Apple has decided to switch from using Intel CPUs to power its computers to using its own custom ARM-based CPUs that it’s calling “Apple silicon”. Apple has been designing its own mobile CPUs for years but this change from Intel to ARM has a potentially big issue that most consumers probably won’t be aware of. Thankfully for Mac users, Apple is working on minimising any effect to the end-user.
Architecture
Intel and AMD CPUs use the x86 architecture or more specifically the x86_64 architecture, a 64-bit variant of the original 16-, then 32-bit x86 architectures. This is basically a standard set of instructions that a CPU can run. When apps are written and compiled, they have to take into account what sort of platform they run on. This doesn’t just mean Windows, macOS, or Linux but also means the instruction set that the CPU is running. With the ubiquity of the x86 instruction set in the computer market, essentially everything is designed to use it.
The problem is that ARM-based CPUs don’t use the x86 instruction set, they use the ARM instruction set, and this is not compatible with x86. This means that most programs that would run on an Intel-based Mac would not be able to run on an ARM-based Mac.

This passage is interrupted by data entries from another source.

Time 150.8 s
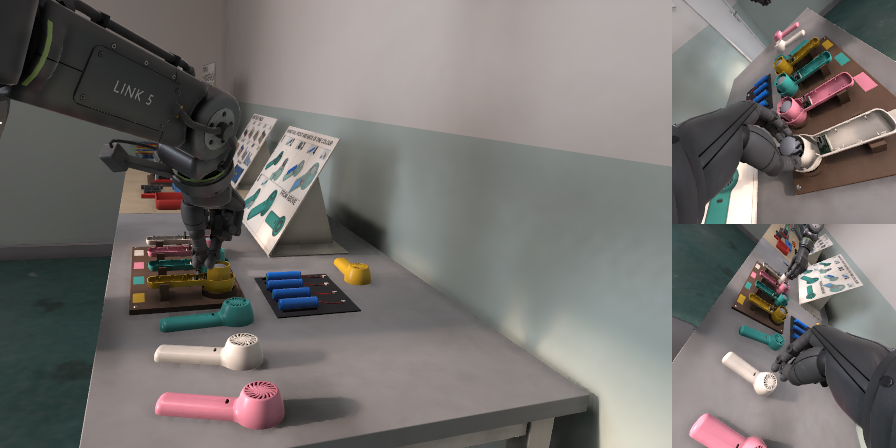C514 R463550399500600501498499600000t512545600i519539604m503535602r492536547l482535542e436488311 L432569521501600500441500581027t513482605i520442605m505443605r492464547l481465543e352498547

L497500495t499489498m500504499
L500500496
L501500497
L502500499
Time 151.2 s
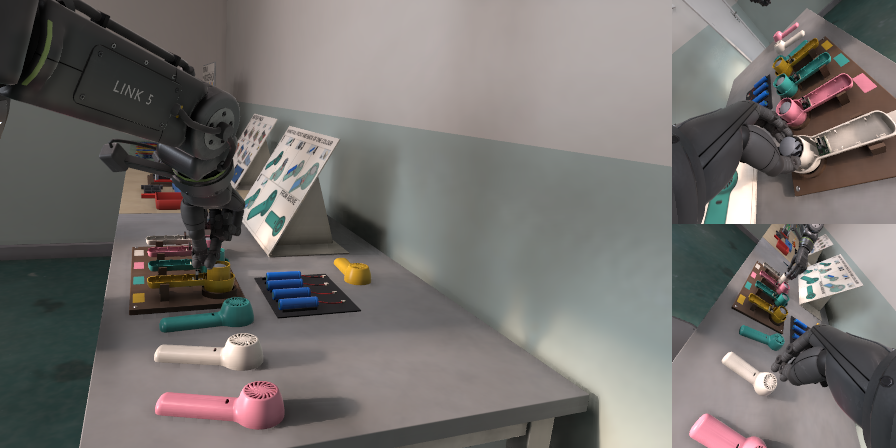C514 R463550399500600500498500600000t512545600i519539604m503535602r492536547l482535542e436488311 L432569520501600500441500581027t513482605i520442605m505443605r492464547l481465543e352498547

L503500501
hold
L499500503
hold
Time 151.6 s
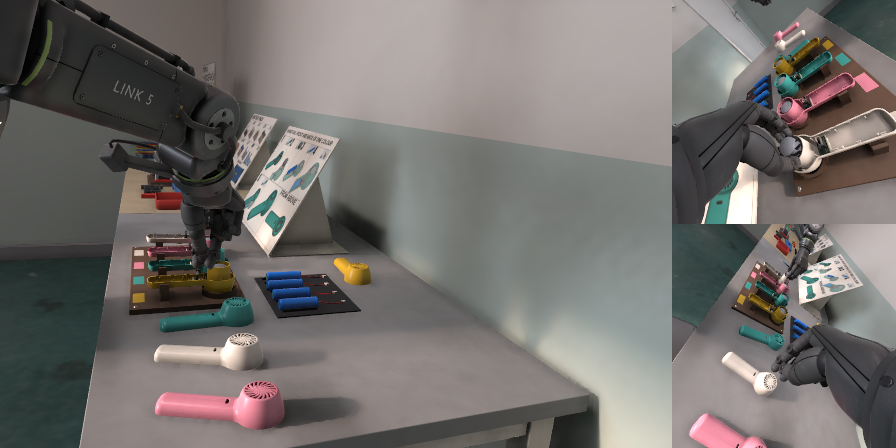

There are two ways that Apple plans to resolve this issue. The first is to persuade developers to modify their apps to also work on ARM CPUs, the second is to use an “Abstraction layer”. Given the size of Apple’s market share, it will likely be able to persuade many developers to publish an ARM version of their software. This may take some time to become common though especially as it may require some code changes.
The abstraction layer, called “Rosetta 2” is designed as a stopgap measure to allow x86 applications to be run on ARM CPUs. This process may not work perfectly for all applications, potentially causing stability and performance issues but should generally work for most applications. It will also come with increased processing time whenever the conversion happens, for example when the application is being installed or when the code is being run.

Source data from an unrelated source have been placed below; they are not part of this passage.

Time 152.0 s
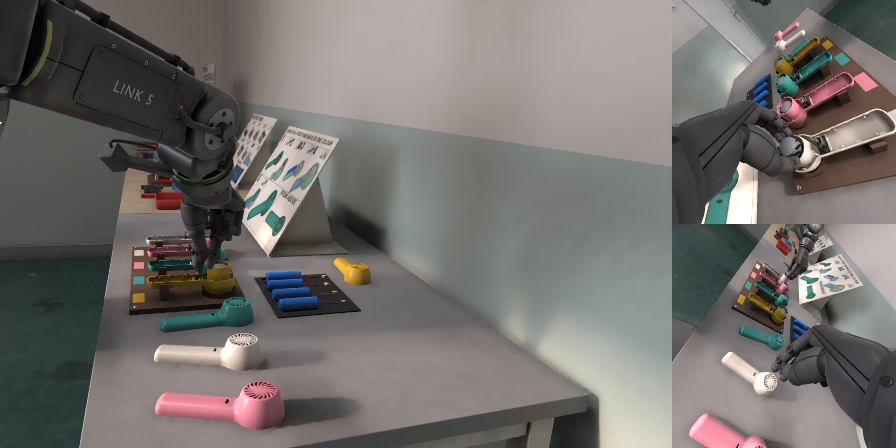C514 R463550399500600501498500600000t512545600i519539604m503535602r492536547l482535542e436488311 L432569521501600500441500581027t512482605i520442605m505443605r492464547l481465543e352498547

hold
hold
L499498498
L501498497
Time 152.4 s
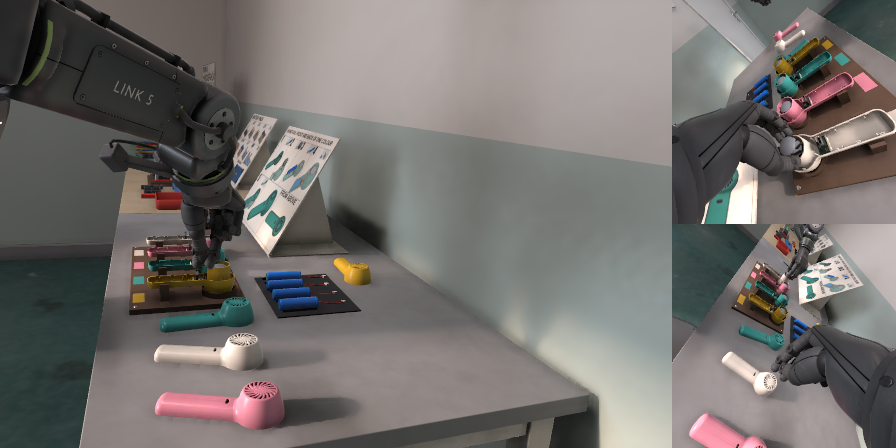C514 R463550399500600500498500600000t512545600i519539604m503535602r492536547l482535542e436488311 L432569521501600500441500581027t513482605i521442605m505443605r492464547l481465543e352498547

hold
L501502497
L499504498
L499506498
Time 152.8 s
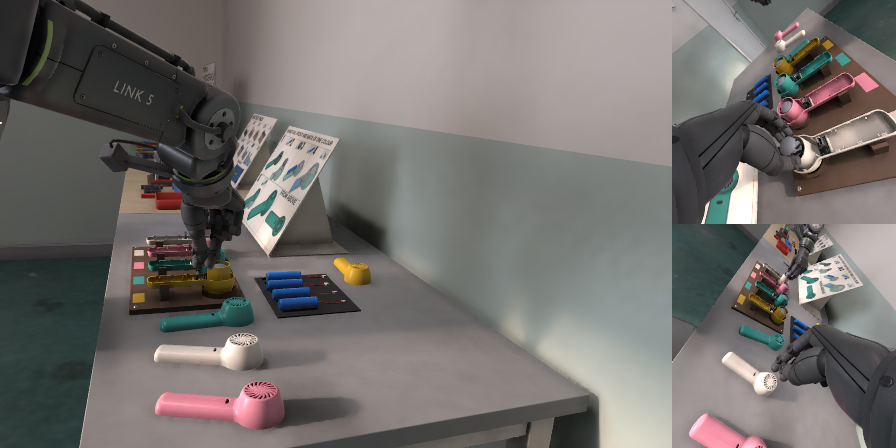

Tip: The abstraction layer is named “Rosetta 2” as it follows on from the original Rosetta abstraction layer that was used when Apple switched from IBMs PowerPC architecture to Intel’s x86.
In reality, this approach means that macOS users may have to get used to checking that the software they want to install is ARM compatible rather than for x86 CPUs. The abstraction layer itself is supposed to be essentially transparent to the user though, so that should be an issue.
Performance
The other potential issue is performance. ARM CPUs have typically been used in mobile devices because they’re very power efficient, and so provide devices longer battery lives. This doesn’t particularly sound like a downside, unfortunately, they also haven’t compared favourably at the mid- to high-end performance tiers of traditional desktop CPUs in terms of raw performance.
Overall, the efficiency changes should bring a noticeable battery life improvement where applicable. While mid-tier CPUs are likely to remain somewhat competitive with their x86 Intel predecessors, this may not be the case at the top of the line options
Potentially to help address this issue, the first generation of Apple devices actually using ARM CPUs will be the low- to mid-tier products with the high-end devices remaining on Intel for at least one more generation.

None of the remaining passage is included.